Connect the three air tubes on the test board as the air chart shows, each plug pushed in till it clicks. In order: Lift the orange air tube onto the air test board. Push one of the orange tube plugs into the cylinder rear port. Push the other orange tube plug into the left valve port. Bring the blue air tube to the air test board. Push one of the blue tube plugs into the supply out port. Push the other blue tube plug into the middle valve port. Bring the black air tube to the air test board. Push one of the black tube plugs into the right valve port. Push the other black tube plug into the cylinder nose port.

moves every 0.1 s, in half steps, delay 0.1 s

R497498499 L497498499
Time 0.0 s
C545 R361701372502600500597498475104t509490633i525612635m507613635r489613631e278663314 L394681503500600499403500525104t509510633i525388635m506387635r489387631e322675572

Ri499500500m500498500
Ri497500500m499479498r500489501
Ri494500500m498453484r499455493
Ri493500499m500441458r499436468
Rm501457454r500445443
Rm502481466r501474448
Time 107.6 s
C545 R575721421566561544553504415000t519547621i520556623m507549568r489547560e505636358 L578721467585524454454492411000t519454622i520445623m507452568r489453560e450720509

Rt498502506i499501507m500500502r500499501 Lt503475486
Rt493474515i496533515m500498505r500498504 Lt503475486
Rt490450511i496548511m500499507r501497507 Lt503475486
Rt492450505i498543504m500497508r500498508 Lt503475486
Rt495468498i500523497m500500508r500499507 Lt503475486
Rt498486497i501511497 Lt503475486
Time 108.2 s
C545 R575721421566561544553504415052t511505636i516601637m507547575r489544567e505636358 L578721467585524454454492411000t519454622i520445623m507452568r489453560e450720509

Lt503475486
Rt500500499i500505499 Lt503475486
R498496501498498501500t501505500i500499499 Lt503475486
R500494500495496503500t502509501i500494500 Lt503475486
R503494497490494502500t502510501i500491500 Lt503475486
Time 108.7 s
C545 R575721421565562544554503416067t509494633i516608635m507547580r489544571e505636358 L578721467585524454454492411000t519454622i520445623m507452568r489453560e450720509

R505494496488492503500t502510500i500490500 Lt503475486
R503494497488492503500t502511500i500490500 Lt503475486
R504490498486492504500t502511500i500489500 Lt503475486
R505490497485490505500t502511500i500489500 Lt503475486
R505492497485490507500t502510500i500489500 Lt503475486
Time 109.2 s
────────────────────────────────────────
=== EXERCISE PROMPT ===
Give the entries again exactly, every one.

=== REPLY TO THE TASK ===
Connect the three air tubes on the test board as the air chart shows, each plug pushed in till it clicks. In order: Lift the orange air tube onto the air test board. Push one of the orange tube plugs into the cylinder rear port. Push the other orange tube plug into the left valve port. Bring the blue air tube to the air test board. Push one of the blue tube plugs into the supply out port. Push the other blue tube plug into the middle valve port. Bring the black air tube to the air test board. Push one of the black tube plugs into the right valve port. Push the other black tube plug into the cylinder nose port.

moves every 0.1 s, in half steps, delay 0.1 s

R497498499 L497498499
Time 0.0 s
C545 R361701372502600500597498475104t509490633i525612635m507613635r489613631e278663314 L394681503500600499403500525104t509510633i525388635m506387635r489387631e322675572

Ri499500500m500498500
Ri497500500m499479498r500489501
Ri494500500m498453484r499455493
Ri493500499m500441458r499436468
Rm501457454r500445443
Rm502481466r501474448
Time 107.6 s
C545 R575721421566561544553504415000t519547621i520556623m507549568r489547560e505636358 L578721467585524454454492411000t519454622i520445623m507452568r489453560e450720509

Rt498502506i499501507m500500502r500499501 Lt503475486
Rt493474515i496533515m500498505r500498504 Lt503475486
Rt490450511i496548511m500499507r501497507 Lt503475486
Rt492450505i498543504m500497508r500498508 Lt503475486
Rt495468498i500523497m500500508r500499507 Lt503475486
Rt498486497i501511497 Lt503475486
Time 108.2 s
C545 R575721421566561544553504415052t511505636i516601637m507547575r489544567e505636358 L578721467585524454454492411000t519454622i520445623m507452568r489453560e450720509

Lt503475486
Rt500500499i500505499 Lt503475486
R498496501498498501500t501505500i500499499 Lt503475486
R500494500495496503500t502509501i500494500 Lt503475486
R503494497490494502500t502510501i500491500 Lt503475486
Time 108.7 s
C545 R575721421565562544554503416067t509494633i516608635m507547580r489544571e505636358 L578721467585524454454492411000t519454622i520445623m507452568r489453560e450720509

R505494496488492503500t502510500i500490500 Lt503475486
R503494497488492503500t502511500i500490500 Lt503475486
R504490498486492504500t502511500i500489500 Lt503475486
R505490497485490505500t502511500i500489500 Lt503475486
R505492497485490507500t502510500i500489500 Lt503475486
Time 109.2 s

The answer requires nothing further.